A typical design of a transformer balun will simply use a symmetric transformer, with the primary and secondary leads oriented collinearly, as shown in the single-turn transformer in the lower right drawing of Figure 3-4. This is typically acceptable in low-frequency applications where transformers and transformer baluns use many turns and large center-tap capacitors can be used to balance the secondary. As described previously, W-band designs typically require single-turn coils to achieve sufficiently high self-resonant frequencies. In this case, the 180-degree orientation results in half of the secondary coil coupling to the grounded half of the primary, and the other half of the secondary coil coupling to the driven half of the primary. Such an asymmetry from the secondary coil’s perspective limits the achievable CMRR for 180-degree oriented transformer baluns if center-tap capacitance cannot be made infinite.
The concept of the asymmetric or rotated transformer balun is that it attempts to equalize the coupling between the primary and secondary coils such that—on the net—each symmetric half of the secondary coil couples to substantially similar parts of the primary coil. Here “on the net,” means that if you consider some average apparent coupling and impedance between the primary and secondary coils (by considering, for example, the coupling between many small parallel segments of wire), then the calculation should give the same result for both symmetric halves of the secondary coil. In practice, a numerical field solver is used, and this and the following argument are provided only for intuition, which can help inform what to try modeling in the simulator.

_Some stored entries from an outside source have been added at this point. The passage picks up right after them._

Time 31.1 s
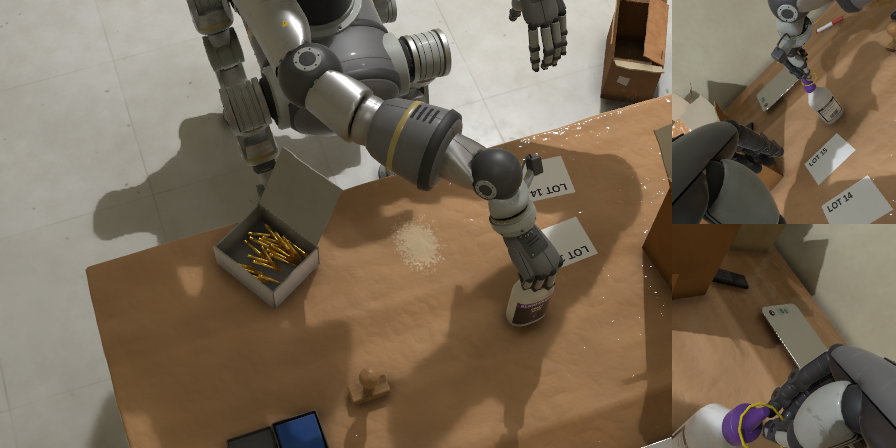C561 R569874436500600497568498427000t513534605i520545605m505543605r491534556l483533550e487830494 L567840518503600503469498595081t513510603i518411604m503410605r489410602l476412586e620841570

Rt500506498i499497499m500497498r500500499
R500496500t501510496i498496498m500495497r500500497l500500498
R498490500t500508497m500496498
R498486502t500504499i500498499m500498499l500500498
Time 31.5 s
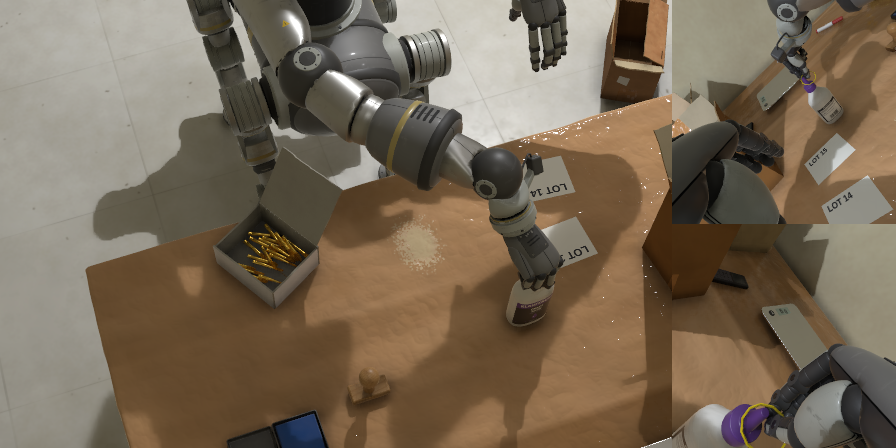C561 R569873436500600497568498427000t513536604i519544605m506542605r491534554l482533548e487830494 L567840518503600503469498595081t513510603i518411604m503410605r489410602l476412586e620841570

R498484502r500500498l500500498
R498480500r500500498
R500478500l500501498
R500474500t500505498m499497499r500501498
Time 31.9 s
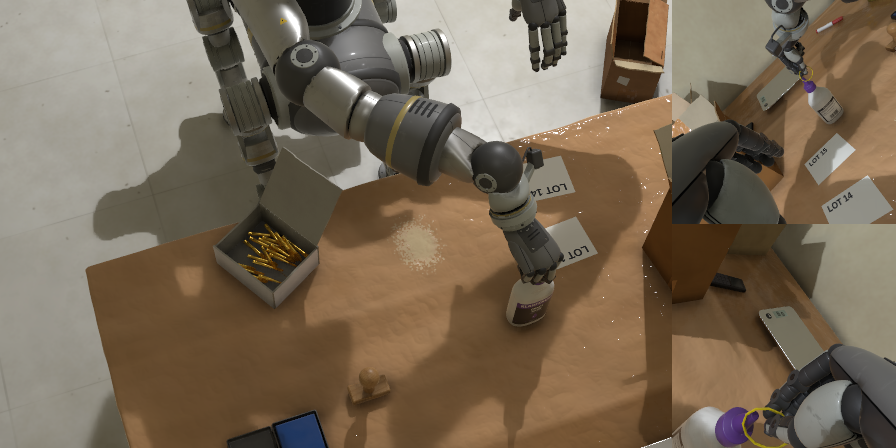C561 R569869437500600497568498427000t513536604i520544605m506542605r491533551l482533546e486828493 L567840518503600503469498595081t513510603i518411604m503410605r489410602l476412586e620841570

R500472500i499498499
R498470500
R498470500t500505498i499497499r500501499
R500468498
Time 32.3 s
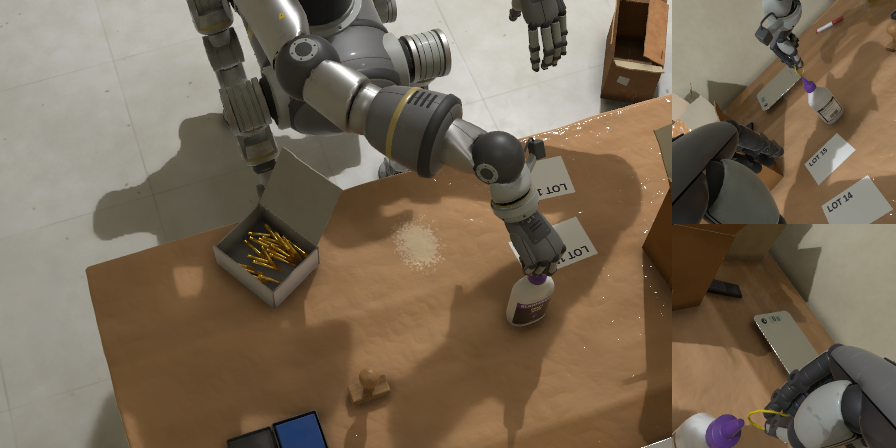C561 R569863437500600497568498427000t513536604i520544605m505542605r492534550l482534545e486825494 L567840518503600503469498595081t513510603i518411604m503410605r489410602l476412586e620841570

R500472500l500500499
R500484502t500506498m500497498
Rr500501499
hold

Figure 3-2: Diagram of single-turn asymmetric concentric single turn transformer balun
To see why rotating the two coils with respect to one another can improve CMRR, consider the drawing of a single-turn asymmetric (90-degree) transformer balun in Figure 3-2. The primary coil is grounded on one lead and is driven by some higher impedance on its other lead (for example a 50Ω transmission line). Then due to approximately uniform shunt capacitance and series inductance along the coil, the impedance to ground of any point along the primary coil is a decreasing function as the coil is traversed from the driven lead to the grounded lead.

To simplify this complicated and unknown impedance relationship, suppose we segment it into just two parts: the upper half (A', C' segments) of the primary coil is substantially higher impedance than the lower half (D', B') due to the asymmetric lead impedances. Also, due only to proximity, the majority of the coupling between primary and secondary occurs between corresponding lettered segments: A couples to A', B to B', and so on. Coupling is both inductive and capacitive and can be adjusted by changing, for example, the widths of the traces and their relative position or overlap. This implies that the left half of the secondary coil (C, D) couples to one higher impedance segment (C') and to one lower impedance segment (D'). Similarly, the right half of the secondary coil (A, B) couples to one higher impedance segment (A') and one lower impedance segment (B'). This similarity is an intuitive explanation of the improvement in CMRR that can be achieved with a rotated structure compared to a symmetric (180-degee) transformer balun. In the symmetric balun, one half of the secondary is coupled to two low-impedance segments of the primary, and the other symmetric half of the secondary is coupled to two higher-impedance segments of the primary. Such a difference will require more center-tap capacitance to balance the differential output, as will be shown in simulations described in the next section.

A corollary of the explanation above (which simplified the primary coil into just two “zones”) is that the 90-degree orientation is not necessarily the best. In practice, as shown in Figure 3-3, the rotational orientation which maximizes CMRR will be some angle strictly between 0 and 180
degrees, assuming certain restrictions described later on the center-tap capacitors, and for a known ground impedance on the primary coil. In a real integrated circuit process, metal layers are often restricted to have 45-degree angles and edges, so the circular coils may be implemented as octagons, and their relative rotational orientation restricted to multiples of 45-degrees. For this reason the 90-degree configuration may be the best (in terms of CMRR) that can actually be implemented in single-turn transformer baluns. It also has the benefit that all its leads (the differential secondary, singled-ended primary and both center-taps) are on four distinct sides of the device. This allows connections to center-tap capacitors to be much more straightforward than in the symmetric (180-degree) configuration. As will be shown in the next section, the structure is intrinsically more balanced and requires less center-tap capacitance to maximize transmission and CMRR.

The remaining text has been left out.